How to convert large arrays of quad primitives to triangle primitives?
Asked Answered
B

2

5

I have an existing system, which provides 3D meshes. The provided data are an array of vertex coordinates with 3 components (x, y, z) and an index list. The issue is that the index list is a consecutive array of quad primitives.
The system has to be make runnable with a core profile OpenGL Context first, and later with OpenGL ES 3.x, too.

I know that all the quads have all the same winding order (counter clockwise), but I have no further information about the quads. I don't know anything about their relation or adjacencies.

Since I want to use core profile Context for rendering, I cannot use the GL_QUAD primitive type. I have to convert the quads to triangles.

Of course the array of quad indices can easily be converted to an array of triangle indices:

std::vector<unsigned int> triangles;
triangles.reserve( no_of_indices * 6 / 4 );
for ( int i = 0; i < no_of_indices; i += 4 )
{
    int tri[] = { quad[i], quad[i+1], quad[i+2], quad[i], quad[i+2], quad[i+3] };
    triangles.insert(triangles.end(), tri, tri+6 );
}

If that has to be done only once, then that would be the solution. But the mesh data are not static. The data can change dynamically. The data do not change continuously and every time, but the data change unpredictably and randomly.

An other simple solution would be to create an vertex array object, which directly refers to an element array buffer with the quads and draw them in a loop with the GL_TRIANGLE_FAN primitive type:

for ( int i = 0; i < no_of_indices; i += 4 )
    glDrawElements( GL_TRIANGLE_FAN, 4, GL_UNSIGNED_INT, (void*)(sizeof(unsigned int) * 4) );

But I hope there is a better solution. I'm searching for a possibility to draw the quads with one single draw call, or to transform the quads to triangles on the GPU.

Boiardo answered 6/3, 2018 at 18:17 Comment(1)
"Since I want to use vertex buffers and vertex array objects for rendering, I cannot use the GL_QUAD primitve type." It's the core profile that ditched GL_QUADS. If you're willing to use the compatibility profile, then you can use them all you want.Bacchanalia
B
6

If that has to be done only once, then that would be the solution. But the mesh data are not static.

The mesh data may be dynamic, but the topology of that list is the same. Every 4 vertices is a quad, so every 4 vertices represents the triangles (0, 1, 2) and (0, 2, 3).

So you can build an arbitrarily large static index buffer containing an ever increasing series of these numbers (0, 1, 2, 0, 2, 3, 4, 5, 6, 4, 6, 7, etc). You can even use baseVertex rendering to offset them to render different serieses of quads using the same index buffer.

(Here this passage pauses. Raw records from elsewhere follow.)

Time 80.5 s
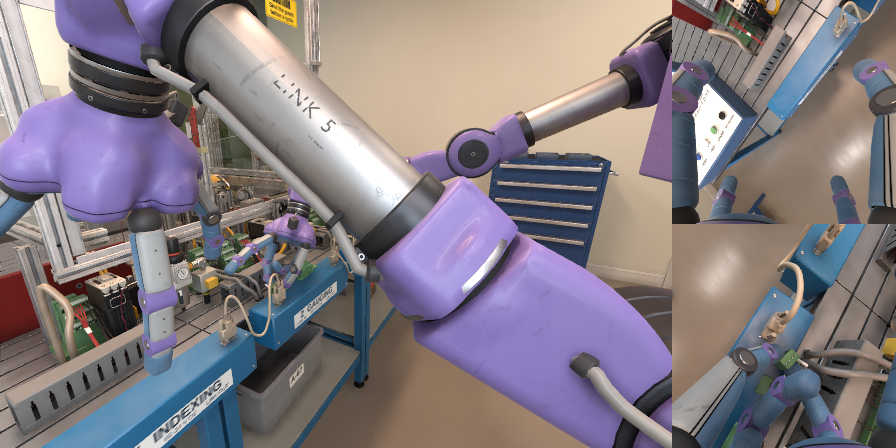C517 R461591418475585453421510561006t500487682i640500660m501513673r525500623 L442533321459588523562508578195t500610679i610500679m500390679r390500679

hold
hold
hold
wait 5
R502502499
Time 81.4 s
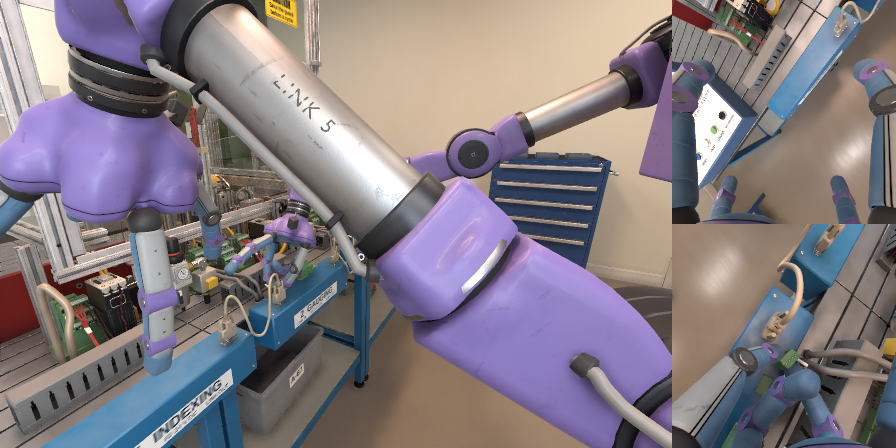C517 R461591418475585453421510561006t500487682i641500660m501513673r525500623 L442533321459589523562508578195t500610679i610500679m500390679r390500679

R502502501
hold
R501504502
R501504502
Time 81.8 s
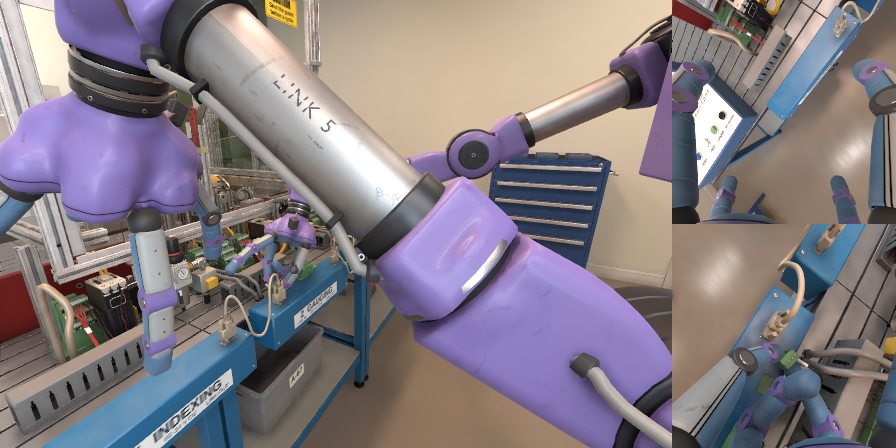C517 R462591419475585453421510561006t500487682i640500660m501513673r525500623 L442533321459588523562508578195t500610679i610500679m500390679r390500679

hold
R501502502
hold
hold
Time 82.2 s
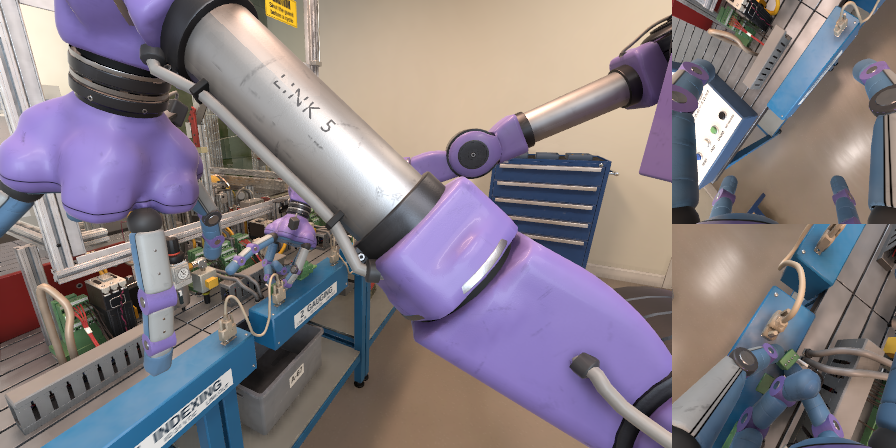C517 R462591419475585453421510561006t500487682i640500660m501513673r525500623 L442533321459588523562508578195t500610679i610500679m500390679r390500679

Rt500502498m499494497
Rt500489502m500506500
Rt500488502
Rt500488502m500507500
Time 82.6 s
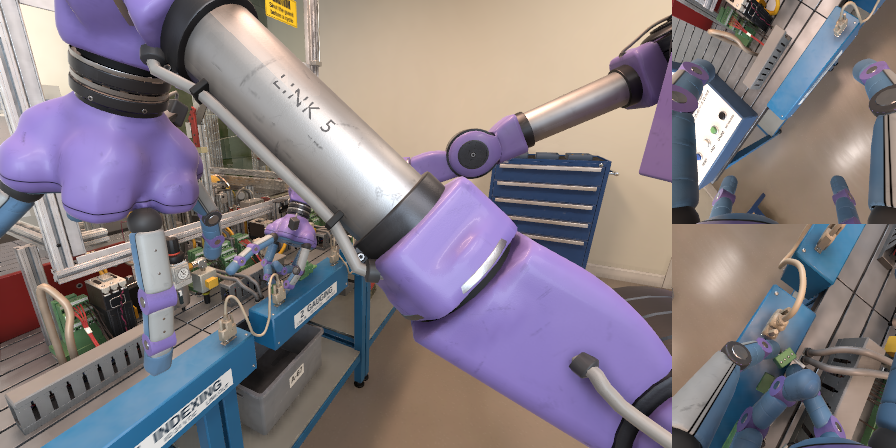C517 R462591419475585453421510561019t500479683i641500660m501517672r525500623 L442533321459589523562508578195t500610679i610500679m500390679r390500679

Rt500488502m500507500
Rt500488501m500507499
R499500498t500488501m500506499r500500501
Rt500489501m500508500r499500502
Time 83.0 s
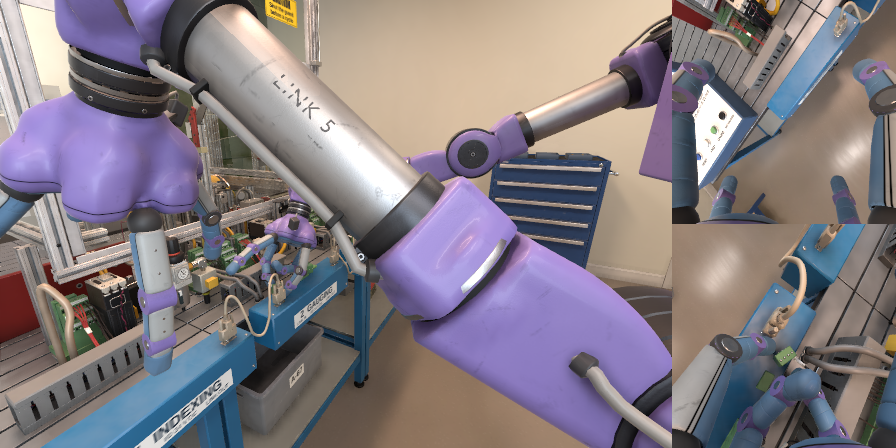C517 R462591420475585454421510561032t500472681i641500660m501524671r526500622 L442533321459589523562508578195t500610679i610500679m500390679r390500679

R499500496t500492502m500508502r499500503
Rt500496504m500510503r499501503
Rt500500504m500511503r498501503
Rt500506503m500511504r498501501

My suggestion would be to make the index buffer use GLushort as the index type. This way, your index data only takes up 12 bytes per quad. Using shorts gives you a limit of 16384 quads in a single drawing command, but you can reuse the same index buffer to draw multiple serieses of quads with baseVertex rendering:

constexpr GLushort batchSize = 16384;
constexpr unsigned int vertsPerQuad = 6;
void drawQuads(GLuint quadCount)
{
  //Assume VAO is set up.
  int baseVertex = 0;
  while(quadCount > batchSize)
  {
    glDrawElementsBaseVertex(GL_TRIANGLES​, batchSize * vertsPerQuad, GL_UNSIGNED_SHORT, 0, baseVertex​ * 4);
    baseVertex += batchSize;
    quadCount -= batchSize;
  }
  glDrawElementsBaseVertex(GL_TRIANGLES​, quadCount * vertsPerQuad, GL_UNSIGNED_SHORT, 0, baseVertex​ * 4);
}

If you want slightly less index data, you can use primitive restart indices. This allows you to designate an index to mean "restart the primitive". This allows you to use a GL_TRIANGLE_STRIP primitive and break the primitive up into pieces while still only having a single draw call. So instead of 6 indices per quad, you have 5, with the 5th being the restart index. So now your GLushort indices only take up 10 bytes per quad. However, the batchSize now must be 16383, since the index 0xFFFF is reserved for restarting. And vertsPerQuad must be 5.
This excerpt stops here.